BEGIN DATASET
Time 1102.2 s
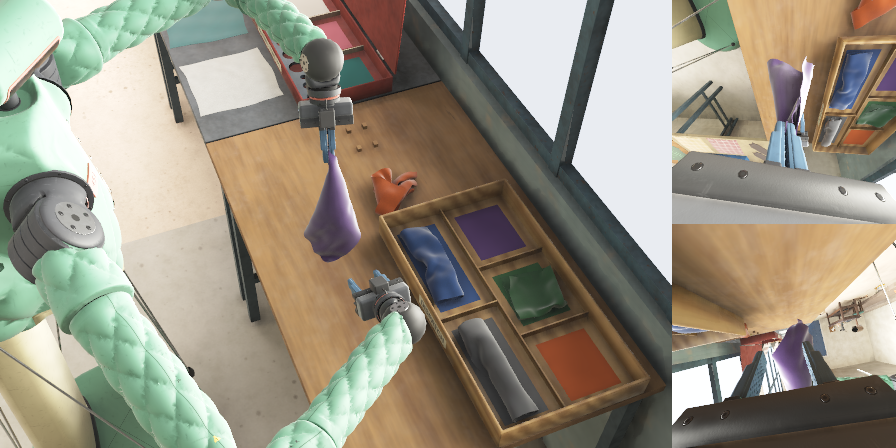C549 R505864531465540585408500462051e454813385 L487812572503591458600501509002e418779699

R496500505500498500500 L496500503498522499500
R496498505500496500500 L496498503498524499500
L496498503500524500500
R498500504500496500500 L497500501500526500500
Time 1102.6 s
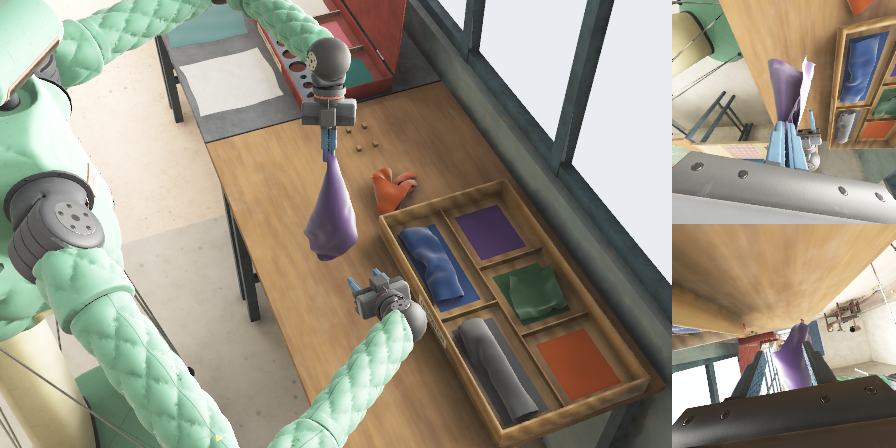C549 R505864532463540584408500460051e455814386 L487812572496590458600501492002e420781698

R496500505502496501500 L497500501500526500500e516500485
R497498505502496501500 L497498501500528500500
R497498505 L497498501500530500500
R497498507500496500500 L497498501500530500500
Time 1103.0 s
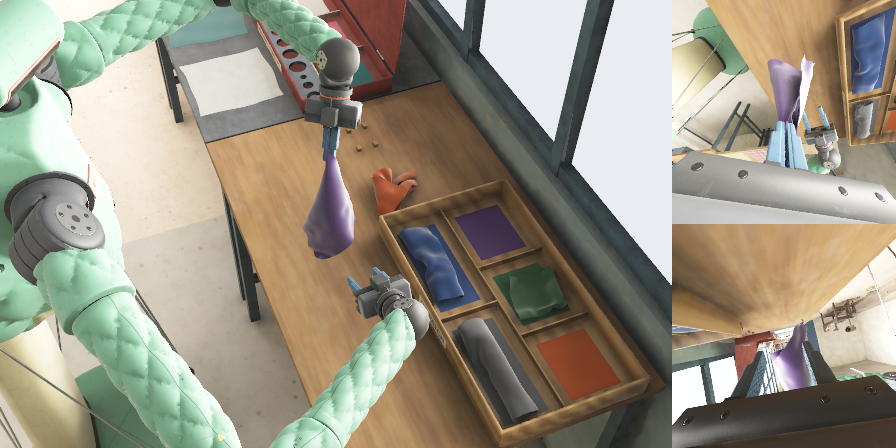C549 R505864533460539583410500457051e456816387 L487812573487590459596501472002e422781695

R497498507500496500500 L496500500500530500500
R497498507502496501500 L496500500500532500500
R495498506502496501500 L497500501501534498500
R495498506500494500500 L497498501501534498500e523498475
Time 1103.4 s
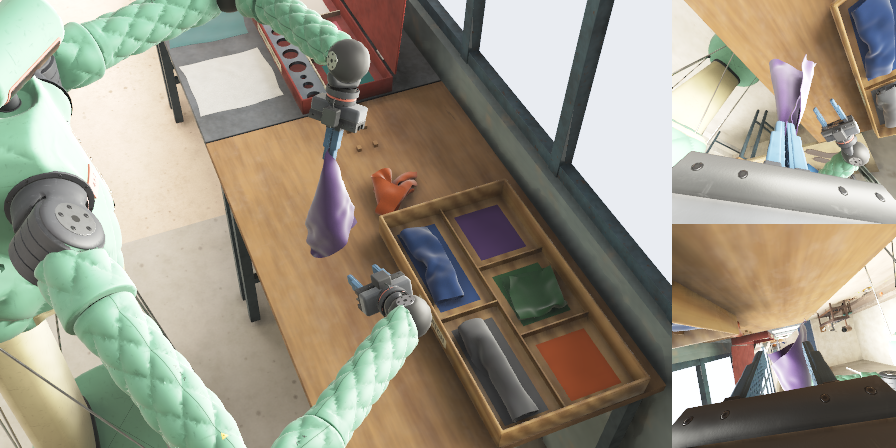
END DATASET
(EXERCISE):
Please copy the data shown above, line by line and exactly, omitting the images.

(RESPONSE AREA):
Time 1102.2 s
C549 R505864531465540585408500462051e454813385 L487812572503591458600501509002e418779699

R496500505500498500500 L496500503498522499500
R496498505500496500500 L496498503498524499500
L496498503500524500500
R498500504500496500500 L497500501500526500500
Time 1102.6 s
C549 R505864532463540584408500460051e455814386 L487812572496590458600501492002e420781698

R496500505502496501500 L497500501500526500500e516500485
R497498505502496501500 L497498501500528500500
R497498505 L497498501500530500500
R497498507500496500500 L497498501500530500500
Time 1103.0 s
C549 R505864533460539583410500457051e456816387 L487812573487590459596501472002e422781695

R497498507500496500500 L496500500500530500500
R497498507502496501500 L496500500500532500500
R495498506502496501500 L497500501501534498500
R495498506500494500500 L497498501501534498500e523498475
Time 1103.4 s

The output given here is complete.